5 min read AI Engineering

RAG's real bottleneck is trust in the source, not retrieval

Ask where a RAG system is likely to be weak and most engineers point at retrieval: the embeddings aren’t good enough, the chunking splits context awkwardly, the top-k ordering puts the wrong document first. All of that is real and worth fixing. It’s also the easier half of the problem, because retrieval quality is measurable in a way the rest of the pipeline isn’t: you can hold out a labeled query, check which documents came back, and score precision and recall directly. The harder half doesn’t show up in that score at all. Even when retrieval returns exactly the right document, nothing stops the generation step from drifting away from it, adding a detail the source didn’t say, or stating something the source only implied. Retrieval quality and answer faithfulness are different axes, measured differently, and a system can be excellent on one while silently failing the other.

What investing in retrieval quality actually looks like

It’s worth seeing a real example of retrieval-quality engineering before arguing it isn’t the whole problem, because the investment is genuine and often underrated. A RAG chat platform’s reranker takes Pinecone’s raw cosine-similarity matches and re-scores them with a small trained model before they reach the generation step, instead of trusting embedding similarity order as-is:

/**
 * Pure-TypeScript inference for the tiny reranker MLP trained offline in
 * ml/reranker/train.py. Combines Pinecone's own cosine-similarity score
 * (dense signal) with a lexical word-overlap signal to re-rank RAG matches,
 * instead of trusting raw embedding-similarity order alone.
 */

The model itself is a two-layer MLP trained on cosine similarity plus a lexical word-overlap feature, small enough to run as plain arithmetic in a Cloudflare Worker rather than needing a model-serving runtime in production:

function extractFeatures(query: string, cosineSimilarity: number, docText: string): number[] {
  const queryWordCount = tokenize(query).length;
  const docWordCount = tokenize(docText).length;
  return [
    cosineSimilarity,
    lexicalOverlap(query, docText),
    Math.min(queryWordCount, 50) / 50,
    Math.min(docWordCount, 500) / 500,
  ];
}

The premise behind reranking at all is that raw embedding similarity is a noisy proxy for relevance: two passages can be close in embedding space for reasons that have nothing to do with actually answering the query, and a second signal (here, literal word overlap) catches some of what pure cosine similarity misses. This is real, checkable engineering. You can evaluate whether the reranked order improves relevance against a held-out testset, and the project does. But notice what the entire pipeline, embedding plus reranking, is answering: which documents are most relevant to the query. It has nothing to say about whether the eventual generated answer actually stuck to what those documents contain.

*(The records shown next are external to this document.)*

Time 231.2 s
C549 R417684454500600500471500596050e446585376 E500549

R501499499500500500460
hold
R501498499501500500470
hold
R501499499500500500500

Relevance and faithfulness are answering different questions

Relevance asks: did we retrieve the right material? Faithfulness asks: does every claim in the final answer trace back to that material? A system can score well on the first and badly on the second, because nothing about handing an LLM the correct documents guarantees the LLM’s response is constrained by them. The model can still generalize past what’s in front of it, fill a gap with something plausible-sounding from its training data, or state a detail more confidently than the source actually supports. Perfect retrieval upstream doesn’t propagate into a faithfulness guarantee downstream; they have to be checked independently, because they fail independently.

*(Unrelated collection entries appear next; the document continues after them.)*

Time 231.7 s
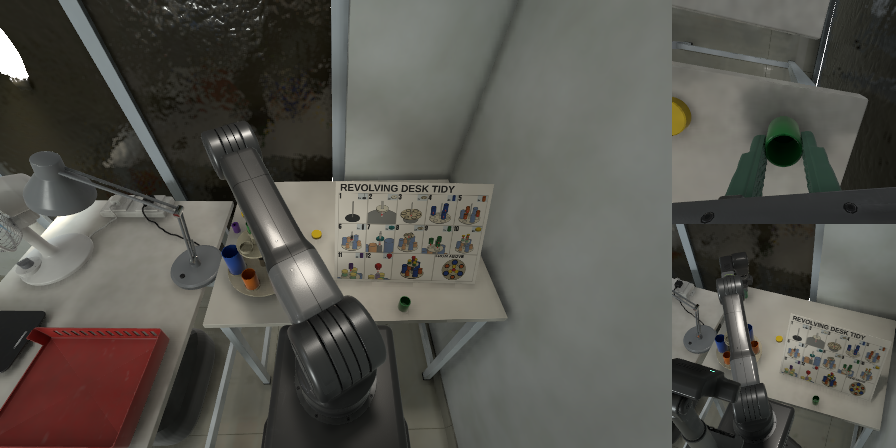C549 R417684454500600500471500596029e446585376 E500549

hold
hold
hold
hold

This is also why “faithfulness” needs its own explicit evaluation rather than being assumed as a side effect of good retrieval. One way to check it, used in a research-agent project handling a similar problem in a different pipeline, is an LLM judge given both the raw retrieved sources and the generated report, scored specifically on whether the report uses only facts present in those sources:

class EvalScore(BaseModel):
    faithfulness: int = Field(
        description="Score 1-5: Does the report ONLY use facts present in the raw sources?"
    )
    relevance: int = Field(
        description="Score 1-5: Does the report actually answer the user's topic comprehensively?"
    )

The two fields are deliberately separate scores, not one blended number, because they can and do move independently: a report can be relevant to the topic asked while still stating something the sources never said, and a report can be scrupulously faithful to its sources while failing to actually address what the user asked. Collapsing them into a single “quality” score would hide exactly the failure mode that matters most, an answer that reads well and cites the right ballpark but says something its sources don’t support.

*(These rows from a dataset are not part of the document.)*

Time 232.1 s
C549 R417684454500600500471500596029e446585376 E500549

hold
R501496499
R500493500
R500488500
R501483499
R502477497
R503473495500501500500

Where the engineering effort should actually go

None of this is an argument against reranking or better embeddings, retrieval quality is a real bottleneck and worth the investment the reranker above represents. It’s an argument against stopping there. A RAG system with excellent retrieval and no faithfulness check has a blind spot exactly where it matters most: the step between “we found the right document” and “the answer we generated is actually grounded in it” is invisible to every metric that only looks at what came back from the vector store. If you’re going to spend engineering time on one axis and treat the other as free, retrieval quality is the wrong one to treat as free, because a wrong answer built from the right sources is a failure mode retrieval metrics have no way to see.